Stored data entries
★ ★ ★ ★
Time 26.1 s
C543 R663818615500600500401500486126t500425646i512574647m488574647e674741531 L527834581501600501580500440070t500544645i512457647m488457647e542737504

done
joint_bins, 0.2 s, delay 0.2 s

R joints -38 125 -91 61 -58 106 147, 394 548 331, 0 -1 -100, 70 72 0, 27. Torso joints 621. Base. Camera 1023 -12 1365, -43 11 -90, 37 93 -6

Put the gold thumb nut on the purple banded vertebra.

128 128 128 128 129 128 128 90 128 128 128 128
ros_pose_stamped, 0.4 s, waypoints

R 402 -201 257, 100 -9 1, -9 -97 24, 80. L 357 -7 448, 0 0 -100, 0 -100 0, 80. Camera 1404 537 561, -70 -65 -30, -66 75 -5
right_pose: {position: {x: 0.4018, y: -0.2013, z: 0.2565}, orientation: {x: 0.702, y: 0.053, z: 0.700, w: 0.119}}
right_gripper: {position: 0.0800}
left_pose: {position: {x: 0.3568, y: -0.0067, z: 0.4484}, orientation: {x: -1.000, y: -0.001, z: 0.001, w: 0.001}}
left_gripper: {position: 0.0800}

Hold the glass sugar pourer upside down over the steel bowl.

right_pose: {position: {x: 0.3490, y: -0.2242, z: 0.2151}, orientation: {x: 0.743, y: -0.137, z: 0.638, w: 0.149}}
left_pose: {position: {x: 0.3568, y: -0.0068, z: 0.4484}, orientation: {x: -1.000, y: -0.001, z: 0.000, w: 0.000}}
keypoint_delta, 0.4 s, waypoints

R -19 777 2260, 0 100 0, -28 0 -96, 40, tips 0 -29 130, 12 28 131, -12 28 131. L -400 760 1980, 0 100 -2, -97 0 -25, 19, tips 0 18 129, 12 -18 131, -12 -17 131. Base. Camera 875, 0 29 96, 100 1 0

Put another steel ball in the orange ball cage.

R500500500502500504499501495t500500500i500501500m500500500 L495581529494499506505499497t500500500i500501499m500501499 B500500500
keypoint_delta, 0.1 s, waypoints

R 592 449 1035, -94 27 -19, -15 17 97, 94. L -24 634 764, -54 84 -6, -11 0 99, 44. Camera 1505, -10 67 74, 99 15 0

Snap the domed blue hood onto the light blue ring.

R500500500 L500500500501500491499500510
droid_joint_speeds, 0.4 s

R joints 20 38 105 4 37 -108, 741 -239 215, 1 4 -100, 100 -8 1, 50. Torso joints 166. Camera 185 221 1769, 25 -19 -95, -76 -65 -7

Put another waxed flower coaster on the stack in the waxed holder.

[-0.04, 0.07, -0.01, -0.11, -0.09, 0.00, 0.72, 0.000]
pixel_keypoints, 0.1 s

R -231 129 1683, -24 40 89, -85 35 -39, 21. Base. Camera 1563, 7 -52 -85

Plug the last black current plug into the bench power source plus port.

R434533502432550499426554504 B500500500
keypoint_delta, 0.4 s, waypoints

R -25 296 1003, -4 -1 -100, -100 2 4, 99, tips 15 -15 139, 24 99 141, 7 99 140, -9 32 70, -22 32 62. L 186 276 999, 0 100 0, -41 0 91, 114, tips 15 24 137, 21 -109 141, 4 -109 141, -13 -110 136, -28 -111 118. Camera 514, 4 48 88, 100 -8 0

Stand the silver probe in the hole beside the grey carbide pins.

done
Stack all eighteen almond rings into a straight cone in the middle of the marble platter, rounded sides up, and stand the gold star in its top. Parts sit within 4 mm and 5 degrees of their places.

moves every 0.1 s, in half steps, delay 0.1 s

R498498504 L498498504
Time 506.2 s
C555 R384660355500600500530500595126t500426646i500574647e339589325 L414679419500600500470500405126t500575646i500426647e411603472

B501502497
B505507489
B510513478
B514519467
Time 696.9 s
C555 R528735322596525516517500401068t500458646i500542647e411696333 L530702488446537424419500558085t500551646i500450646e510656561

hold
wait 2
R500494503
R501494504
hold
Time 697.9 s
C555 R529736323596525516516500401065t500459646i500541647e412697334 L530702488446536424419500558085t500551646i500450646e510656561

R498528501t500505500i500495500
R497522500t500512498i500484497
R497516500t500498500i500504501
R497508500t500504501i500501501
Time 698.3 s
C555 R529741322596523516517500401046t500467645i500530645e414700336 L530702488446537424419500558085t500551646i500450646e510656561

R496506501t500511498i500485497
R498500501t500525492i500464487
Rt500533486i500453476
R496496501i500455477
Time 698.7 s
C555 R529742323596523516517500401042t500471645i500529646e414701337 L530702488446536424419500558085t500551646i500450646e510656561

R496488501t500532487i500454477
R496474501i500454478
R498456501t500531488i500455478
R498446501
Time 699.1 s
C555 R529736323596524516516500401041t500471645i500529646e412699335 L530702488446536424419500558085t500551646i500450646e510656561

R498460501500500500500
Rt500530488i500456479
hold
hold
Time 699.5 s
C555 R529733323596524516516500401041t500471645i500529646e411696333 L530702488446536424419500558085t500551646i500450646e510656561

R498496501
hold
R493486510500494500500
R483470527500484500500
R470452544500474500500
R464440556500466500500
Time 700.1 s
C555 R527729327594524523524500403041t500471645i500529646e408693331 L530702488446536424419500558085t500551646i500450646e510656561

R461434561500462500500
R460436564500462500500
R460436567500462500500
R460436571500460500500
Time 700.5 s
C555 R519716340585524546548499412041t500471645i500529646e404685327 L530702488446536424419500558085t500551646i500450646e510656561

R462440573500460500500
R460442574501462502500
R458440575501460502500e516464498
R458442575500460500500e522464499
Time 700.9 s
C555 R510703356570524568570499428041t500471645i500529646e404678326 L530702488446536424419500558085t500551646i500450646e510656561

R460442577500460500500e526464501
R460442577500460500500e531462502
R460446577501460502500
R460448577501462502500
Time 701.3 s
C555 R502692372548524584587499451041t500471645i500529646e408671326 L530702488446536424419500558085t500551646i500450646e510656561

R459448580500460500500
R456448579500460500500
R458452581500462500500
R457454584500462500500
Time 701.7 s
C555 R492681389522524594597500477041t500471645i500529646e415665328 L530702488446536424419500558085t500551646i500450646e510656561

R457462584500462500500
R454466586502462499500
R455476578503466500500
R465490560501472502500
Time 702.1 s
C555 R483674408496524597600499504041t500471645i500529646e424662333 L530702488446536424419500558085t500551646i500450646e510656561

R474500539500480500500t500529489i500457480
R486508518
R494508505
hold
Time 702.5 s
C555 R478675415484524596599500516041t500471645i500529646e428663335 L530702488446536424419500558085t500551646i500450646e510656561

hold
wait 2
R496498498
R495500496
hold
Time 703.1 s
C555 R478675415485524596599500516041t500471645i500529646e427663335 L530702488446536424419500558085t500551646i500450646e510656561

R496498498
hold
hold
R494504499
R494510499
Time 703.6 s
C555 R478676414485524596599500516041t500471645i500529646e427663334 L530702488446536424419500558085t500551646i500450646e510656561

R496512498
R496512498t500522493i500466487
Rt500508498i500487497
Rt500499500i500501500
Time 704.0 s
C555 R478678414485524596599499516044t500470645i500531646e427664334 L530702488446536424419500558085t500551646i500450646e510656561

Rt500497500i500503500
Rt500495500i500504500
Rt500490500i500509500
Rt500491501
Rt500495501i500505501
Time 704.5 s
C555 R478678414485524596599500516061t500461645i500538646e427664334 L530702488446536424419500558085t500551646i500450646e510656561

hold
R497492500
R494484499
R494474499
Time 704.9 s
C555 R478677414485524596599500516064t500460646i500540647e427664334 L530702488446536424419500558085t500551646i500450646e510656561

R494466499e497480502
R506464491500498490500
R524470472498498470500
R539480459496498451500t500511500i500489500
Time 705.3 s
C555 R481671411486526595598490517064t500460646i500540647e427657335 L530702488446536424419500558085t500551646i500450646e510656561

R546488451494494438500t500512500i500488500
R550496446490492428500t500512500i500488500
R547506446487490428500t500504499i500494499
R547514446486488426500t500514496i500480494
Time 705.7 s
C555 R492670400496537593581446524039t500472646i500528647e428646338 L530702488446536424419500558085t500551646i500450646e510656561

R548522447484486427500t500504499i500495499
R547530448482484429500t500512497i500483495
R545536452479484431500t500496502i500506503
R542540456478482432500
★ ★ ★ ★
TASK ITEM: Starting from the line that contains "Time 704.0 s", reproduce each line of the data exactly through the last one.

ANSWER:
Time 704.0 s
C555 R478678414485524596599499516044t500470645i500531646e427664334 L530702488446536424419500558085t500551646i500450646e510656561

Rt500497500i500503500
Rt500495500i500504500
Rt500490500i500509500
Rt500491501
Rt500495501i500505501
Time 704.5 s
C555 R478678414485524596599500516061t500461645i500538646e427664334 L530702488446536424419500558085t500551646i500450646e510656561

hold
R497492500
R494484499
R494474499
Time 704.9 s
C555 R478677414485524596599500516064t500460646i500540647e427664334 L530702488446536424419500558085t500551646i500450646e510656561

R494466499e497480502
R506464491500498490500
R524470472498498470500
R539480459496498451500t500511500i500489500
Time 705.3 s
C555 R481671411486526595598490517064t500460646i500540647e427657335 L530702488446536424419500558085t500551646i500450646e510656561

R546488451494494438500t500512500i500488500
R550496446490492428500t500512500i500488500
R547506446487490428500t500504499i500494499
R547514446486488426500t500514496i500480494
Time 705.7 s
C555 R492670400496537593581446524039t500472646i500528647e428646338 L530702488446536424419500558085t500551646i500450646e510656561

R548522447484486427500t500504499i500495499
R547530448482484429500t500512497i500483495
R545536452479484431500t500496502i500506503
R542540456478482432500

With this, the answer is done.